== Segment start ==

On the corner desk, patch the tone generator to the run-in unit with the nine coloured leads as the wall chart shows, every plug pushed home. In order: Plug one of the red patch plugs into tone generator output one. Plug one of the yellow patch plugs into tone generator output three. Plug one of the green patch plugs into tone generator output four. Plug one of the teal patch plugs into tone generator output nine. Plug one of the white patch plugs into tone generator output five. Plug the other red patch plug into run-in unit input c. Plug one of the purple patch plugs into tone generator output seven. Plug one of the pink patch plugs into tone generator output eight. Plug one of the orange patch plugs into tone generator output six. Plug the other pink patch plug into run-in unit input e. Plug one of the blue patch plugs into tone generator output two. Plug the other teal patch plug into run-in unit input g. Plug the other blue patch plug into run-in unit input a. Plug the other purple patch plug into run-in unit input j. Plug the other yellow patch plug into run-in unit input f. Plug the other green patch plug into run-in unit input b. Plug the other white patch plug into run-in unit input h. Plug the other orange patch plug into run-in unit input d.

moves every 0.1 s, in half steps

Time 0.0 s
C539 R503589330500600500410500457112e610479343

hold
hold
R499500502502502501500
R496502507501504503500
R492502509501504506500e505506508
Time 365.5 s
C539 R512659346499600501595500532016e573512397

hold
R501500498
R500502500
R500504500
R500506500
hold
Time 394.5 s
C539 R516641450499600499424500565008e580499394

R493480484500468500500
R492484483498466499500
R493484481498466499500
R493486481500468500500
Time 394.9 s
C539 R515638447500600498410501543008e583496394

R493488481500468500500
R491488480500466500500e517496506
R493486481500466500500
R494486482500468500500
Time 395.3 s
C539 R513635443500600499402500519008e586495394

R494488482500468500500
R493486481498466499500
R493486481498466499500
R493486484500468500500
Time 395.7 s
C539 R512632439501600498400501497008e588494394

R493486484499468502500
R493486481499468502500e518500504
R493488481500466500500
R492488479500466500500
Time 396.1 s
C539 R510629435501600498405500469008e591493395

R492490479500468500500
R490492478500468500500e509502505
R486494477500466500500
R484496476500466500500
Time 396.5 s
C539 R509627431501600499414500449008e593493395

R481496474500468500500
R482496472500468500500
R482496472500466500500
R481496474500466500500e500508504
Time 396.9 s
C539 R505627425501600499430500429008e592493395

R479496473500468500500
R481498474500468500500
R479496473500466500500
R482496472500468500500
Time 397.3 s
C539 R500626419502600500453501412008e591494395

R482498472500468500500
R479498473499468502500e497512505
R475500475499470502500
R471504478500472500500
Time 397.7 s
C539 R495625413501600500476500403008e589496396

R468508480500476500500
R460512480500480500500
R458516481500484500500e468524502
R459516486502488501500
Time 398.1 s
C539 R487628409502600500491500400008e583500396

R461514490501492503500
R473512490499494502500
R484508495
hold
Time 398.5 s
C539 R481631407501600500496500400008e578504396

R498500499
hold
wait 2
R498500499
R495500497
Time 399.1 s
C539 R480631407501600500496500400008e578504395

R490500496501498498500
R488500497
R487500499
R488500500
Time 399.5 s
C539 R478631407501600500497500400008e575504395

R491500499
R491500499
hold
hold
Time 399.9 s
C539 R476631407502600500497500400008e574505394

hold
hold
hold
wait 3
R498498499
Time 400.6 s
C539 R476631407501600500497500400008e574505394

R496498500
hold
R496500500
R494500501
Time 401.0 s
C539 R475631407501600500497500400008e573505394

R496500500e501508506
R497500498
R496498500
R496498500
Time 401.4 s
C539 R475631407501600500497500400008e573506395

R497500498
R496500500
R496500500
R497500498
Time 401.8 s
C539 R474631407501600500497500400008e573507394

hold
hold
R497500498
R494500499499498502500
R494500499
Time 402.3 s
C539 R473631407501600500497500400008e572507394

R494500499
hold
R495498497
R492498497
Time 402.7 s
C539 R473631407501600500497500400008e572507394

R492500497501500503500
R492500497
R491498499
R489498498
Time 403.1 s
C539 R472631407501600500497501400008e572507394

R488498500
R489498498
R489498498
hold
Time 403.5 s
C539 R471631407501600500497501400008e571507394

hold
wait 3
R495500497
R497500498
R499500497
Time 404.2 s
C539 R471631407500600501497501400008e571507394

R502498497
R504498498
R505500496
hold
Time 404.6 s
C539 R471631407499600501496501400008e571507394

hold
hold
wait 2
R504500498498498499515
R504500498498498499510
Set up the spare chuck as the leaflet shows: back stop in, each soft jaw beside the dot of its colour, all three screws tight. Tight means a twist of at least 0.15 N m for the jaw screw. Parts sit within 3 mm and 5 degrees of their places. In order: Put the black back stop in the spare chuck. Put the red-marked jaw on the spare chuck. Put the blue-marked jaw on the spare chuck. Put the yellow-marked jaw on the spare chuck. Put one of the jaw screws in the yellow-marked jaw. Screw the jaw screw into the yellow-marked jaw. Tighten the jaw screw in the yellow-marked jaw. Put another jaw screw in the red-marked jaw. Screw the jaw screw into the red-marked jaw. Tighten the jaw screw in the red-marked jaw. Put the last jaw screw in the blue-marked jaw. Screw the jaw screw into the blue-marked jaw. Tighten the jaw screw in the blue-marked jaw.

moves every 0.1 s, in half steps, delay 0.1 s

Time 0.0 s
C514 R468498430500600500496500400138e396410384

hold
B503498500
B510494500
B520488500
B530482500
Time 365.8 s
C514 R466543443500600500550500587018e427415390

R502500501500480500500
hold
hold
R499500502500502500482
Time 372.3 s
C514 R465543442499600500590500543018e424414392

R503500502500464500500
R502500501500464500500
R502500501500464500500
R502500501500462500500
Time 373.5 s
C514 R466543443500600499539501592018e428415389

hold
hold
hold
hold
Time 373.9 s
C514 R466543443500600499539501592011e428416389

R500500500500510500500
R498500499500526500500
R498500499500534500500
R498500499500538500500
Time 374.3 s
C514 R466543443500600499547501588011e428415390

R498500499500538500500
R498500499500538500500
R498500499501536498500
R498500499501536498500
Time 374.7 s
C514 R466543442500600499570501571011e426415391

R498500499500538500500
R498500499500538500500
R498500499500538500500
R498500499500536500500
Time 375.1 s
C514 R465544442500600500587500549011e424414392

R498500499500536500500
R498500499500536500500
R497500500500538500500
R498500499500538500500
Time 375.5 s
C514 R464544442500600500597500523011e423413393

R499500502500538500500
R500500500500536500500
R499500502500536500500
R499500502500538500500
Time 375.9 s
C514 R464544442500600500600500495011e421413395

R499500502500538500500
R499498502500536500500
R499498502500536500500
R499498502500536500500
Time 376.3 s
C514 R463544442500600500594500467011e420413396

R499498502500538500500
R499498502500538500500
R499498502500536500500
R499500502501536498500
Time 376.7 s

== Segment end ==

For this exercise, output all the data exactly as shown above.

On the corner desk, patch the tone generator to the run-in unit with the nine coloured leads as the wall chart shows, every plug pushed home. In order: Plug one of the red patch plugs into tone generator output one. Plug one of the yellow patch plugs into tone generator output three. Plug one of the green patch plugs into tone generator output four. Plug one of the teal patch plugs into tone generator output nine. Plug one of the white patch plugs into tone generator output five. Plug the other red patch plug into run-in unit input c. Plug one of the purple patch plugs into tone generator output seven. Plug one of the pink patch plugs into tone generator output eight. Plug one of the orange patch plugs into tone generator output six. Plug the other pink patch plug into run-in unit input e. Plug one of the blue patch plugs into tone generator output two. Plug the other teal patch plug into run-in unit input g. Plug the other blue patch plug into run-in unit input a. Plug the other purple patch plug into run-in unit input j. Plug the other yellow patch plug into run-in unit input f. Plug the other green patch plug into run-in unit input b. Plug the other white patch plug into run-in unit input h. Plug the other orange patch plug into run-in unit input d.

moves every 0.1 s, in half steps

Time 0.0 s
C539 R503589330500600500410500457112e610479343

hold
hold
R499500502502502501500
R496502507501504503500
R492502509501504506500e505506508
Time 365.5 s
C539 R512659346499600501595500532016e573512397

hold
R501500498
R500502500
R500504500
R500506500
hold
Time 394.5 s
C539 R516641450499600499424500565008e580499394

R493480484500468500500
R492484483498466499500
R493484481498466499500
R493486481500468500500
Time 394.9 s
C539 R515638447500600498410501543008e583496394

R493488481500468500500
R491488480500466500500e517496506
R493486481500466500500
R494486482500468500500
Time 395.3 s
C539 R513635443500600499402500519008e586495394

R494488482500468500500
R493486481498466499500
R493486481498466499500
R493486484500468500500
Time 395.7 s
C539 R512632439501600498400501497008e588494394

R493486484499468502500
R493486481499468502500e518500504
R493488481500466500500
R492488479500466500500
Time 396.1 s
C539 R510629435501600498405500469008e591493395

R492490479500468500500
R490492478500468500500e509502505
R486494477500466500500
R484496476500466500500
Time 396.5 s
C539 R509627431501600499414500449008e593493395

R481496474500468500500
R482496472500468500500
R482496472500466500500
R481496474500466500500e500508504
Time 396.9 s
C539 R505627425501600499430500429008e592493395

R479496473500468500500
R481498474500468500500
R479496473500466500500
R482496472500468500500
Time 397.3 s
C539 R500626419502600500453501412008e591494395

R482498472500468500500
R479498473499468502500e497512505
R475500475499470502500
R471504478500472500500
Time 397.7 s
C539 R495625413501600500476500403008e589496396

R468508480500476500500
R460512480500480500500
R458516481500484500500e468524502
R459516486502488501500
Time 398.1 s
C539 R487628409502600500491500400008e583500396

R461514490501492503500
R473512490499494502500
R484508495
hold
Time 398.5 s
C539 R481631407501600500496500400008e578504396

R498500499
hold
wait 2
R498500499
R495500497
Time 399.1 s
C539 R480631407501600500496500400008e578504395

R490500496501498498500
R488500497
R487500499
R488500500
Time 399.5 s
C539 R478631407501600500497500400008e575504395

R491500499
R491500499
hold
hold
Time 399.9 s
C539 R476631407502600500497500400008e574505394

hold
hold
hold
wait 3
R498498499
Time 400.6 s
C539 R476631407501600500497500400008e574505394

R496498500
hold
R496500500
R494500501
Time 401.0 s
C539 R475631407501600500497500400008e573505394

R496500500e501508506
R497500498
R496498500
R496498500
Time 401.4 s
C539 R475631407501600500497500400008e573506395

R497500498
R496500500
R496500500
R497500498
Time 401.8 s
C539 R474631407501600500497500400008e573507394

hold
hold
R497500498
R494500499499498502500
R494500499
Time 402.3 s
C539 R473631407501600500497500400008e572507394

R494500499
hold
R495498497
R492498497
Time 402.7 s
C539 R473631407501600500497500400008e572507394

R492500497501500503500
R492500497
R491498499
R489498498
Time 403.1 s
C539 R472631407501600500497501400008e572507394

R488498500
R489498498
R489498498
hold
Time 403.5 s
C539 R471631407501600500497501400008e571507394

hold
wait 3
R495500497
R497500498
R499500497
Time 404.2 s
C539 R471631407500600501497501400008e571507394

R502498497
R504498498
R505500496
hold
Time 404.6 s
C539 R471631407499600501496501400008e571507394

hold
hold
wait 2
R504500498498498499515
R504500498498498499510
Set up the spare chuck as the leaflet shows: back stop in, each soft jaw beside the dot of its colour, all three screws tight. Tight means a twist of at least 0.15 N m for the jaw screw. Parts sit within 3 mm and 5 degrees of their places. In order: Put the black back stop in the spare chuck. Put the red-marked jaw on the spare chuck. Put the blue-marked jaw on the spare chuck. Put the yellow-marked jaw on the spare chuck. Put one of the jaw screws in the yellow-marked jaw. Screw the jaw screw into the yellow-marked jaw. Tighten the jaw screw in the yellow-marked jaw. Put another jaw screw in the red-marked jaw. Screw the jaw screw into the red-marked jaw. Tighten the jaw screw in the red-marked jaw. Put the last jaw screw in the blue-marked jaw. Screw the jaw screw into the blue-marked jaw. Tighten the jaw screw in the blue-marked jaw.

moves every 0.1 s, in half steps, delay 0.1 s

Time 0.0 s
C514 R468498430500600500496500400138e396410384

hold
B503498500
B510494500
B520488500
B530482500
Time 365.8 s
C514 R466543443500600500550500587018e427415390

R502500501500480500500
hold
hold
R499500502500502500482
Time 372.3 s
C514 R465543442499600500590500543018e424414392

R503500502500464500500
R502500501500464500500
R502500501500464500500
R502500501500462500500
Time 373.5 s
C514 R466543443500600499539501592018e428415389

hold
hold
hold
hold
Time 373.9 s
C514 R466543443500600499539501592011e428416389

R500500500500510500500
R498500499500526500500
R498500499500534500500
R498500499500538500500
Time 374.3 s
C514 R466543443500600499547501588011e428415390

R498500499500538500500
R498500499500538500500
R498500499501536498500
R498500499501536498500
Time 374.7 s
C514 R466543442500600499570501571011e426415391

R498500499500538500500
R498500499500538500500
R498500499500538500500
R498500499500536500500
Time 375.1 s
C514 R465544442500600500587500549011e424414392

R498500499500536500500
R498500499500536500500
R497500500500538500500
R498500499500538500500
Time 375.5 s
C514 R464544442500600500597500523011e423413393

R499500502500538500500
R500500500500536500500
R499500502500536500500
R499500502500538500500
Time 375.9 s
C514 R464544442500600500600500495011e421413395

R499500502500538500500
R499498502500536500500
R499498502500536500500
R499498502500536500500
Time 376.3 s
C514 R463544442500600500594500467011e420413396

R499498502500538500500
R499498502500538500500
R499498502500536500500
R499500502501536498500
Time 376.7 s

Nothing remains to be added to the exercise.